ST. PAUL – The newly signed state budget includes millions of dollars in additional funding for the state agency responsible for investigating complaints of nursing home abuse and neglect.
The Office of Health Facility Complaints says it’s been swamped with a huge increase in the number of complaints into their state hotline. In 2016 alone, more than 24,000 complaints came in both from care facilities and from the public. But the state only fully investigated a handful of them.
KARE 11 spoke with families who believed their loved ones were neglected in nursing homes and later died.
Mary Cleary’s children recorded a haunting cell phone video of her just weeks before she died. She recounted how she broke both legs when a nursing home aide used an EZ Stand to put her to bed.
“I think they were broken when I fell,” Cleary said in the video.

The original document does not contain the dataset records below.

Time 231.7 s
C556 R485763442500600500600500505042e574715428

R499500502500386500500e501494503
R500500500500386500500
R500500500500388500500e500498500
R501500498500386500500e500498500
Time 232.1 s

But she claimed the aides didn’t believe her. “They said, ‘Oh you didn’t break any bones’ and I said I know I did. I could kind of hear them,” she said.
The nursing home filled out the mandated state report, but Mary’s family was never contacted and state regulators never saw her video. They closed the case without a full investigation.

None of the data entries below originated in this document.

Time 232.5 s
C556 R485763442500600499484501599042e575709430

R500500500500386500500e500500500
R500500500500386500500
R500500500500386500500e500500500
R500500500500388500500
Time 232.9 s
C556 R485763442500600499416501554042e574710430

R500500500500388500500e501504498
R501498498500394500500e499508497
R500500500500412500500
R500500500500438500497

That’s not rare. According to the Minnesota Department of Health (MDH), only about one percent of cases reported by care facilities themselves receive a full on-site investigation. Just 10 percent of complaints from the public receive the full investigation.

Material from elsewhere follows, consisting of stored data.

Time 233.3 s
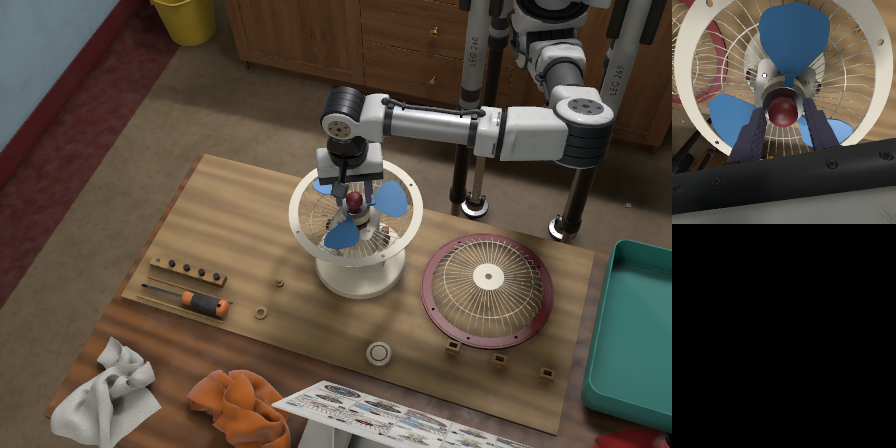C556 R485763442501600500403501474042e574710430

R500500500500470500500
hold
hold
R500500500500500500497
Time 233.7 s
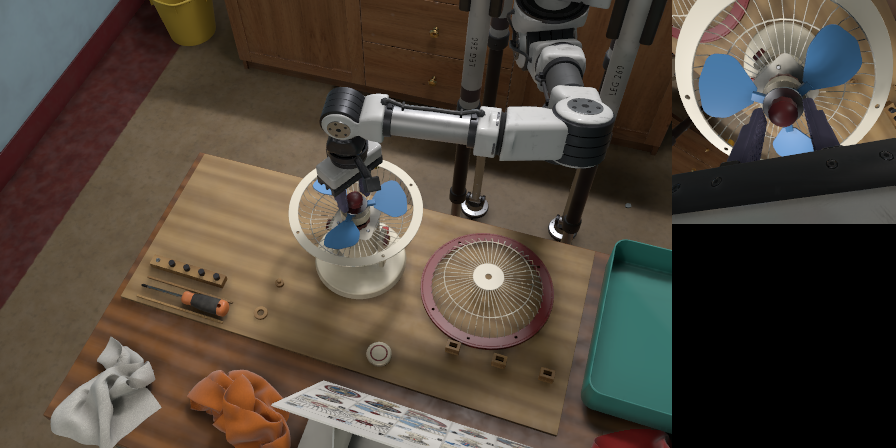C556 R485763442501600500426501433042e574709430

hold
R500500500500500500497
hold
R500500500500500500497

MDH blamed a lack of staffing, saying with only 27 investigators, there is no way they could possibly investigate more than 24,000 complaints in a year.
The legislature and Governor Dayton agreed to additional funding to address the problem. In a special session, they added nearly $9 million to better protect vulnerable adults. State lawmakers say that will allow the Office of Health Facility Complaints to add 11 investigators next year and eventually increase their numbers by 23 full-time positions.
Gill Acevedo of the Department of Health told KARE 11 extra people will mean they can be more proactive in preventing serious harm.
“We’re hopeful that when we have cases where we see a pattern that we’ll be able to get out to those cases and take a look at what’s really happening here,” Acevedo said.
Minnesota lawmakers say MDH also needs to streamline their processes and be more efficient in their work. The legislative auditor is currently reviewing how the state investigates complaints of abuse and neglect of vulnerable adults.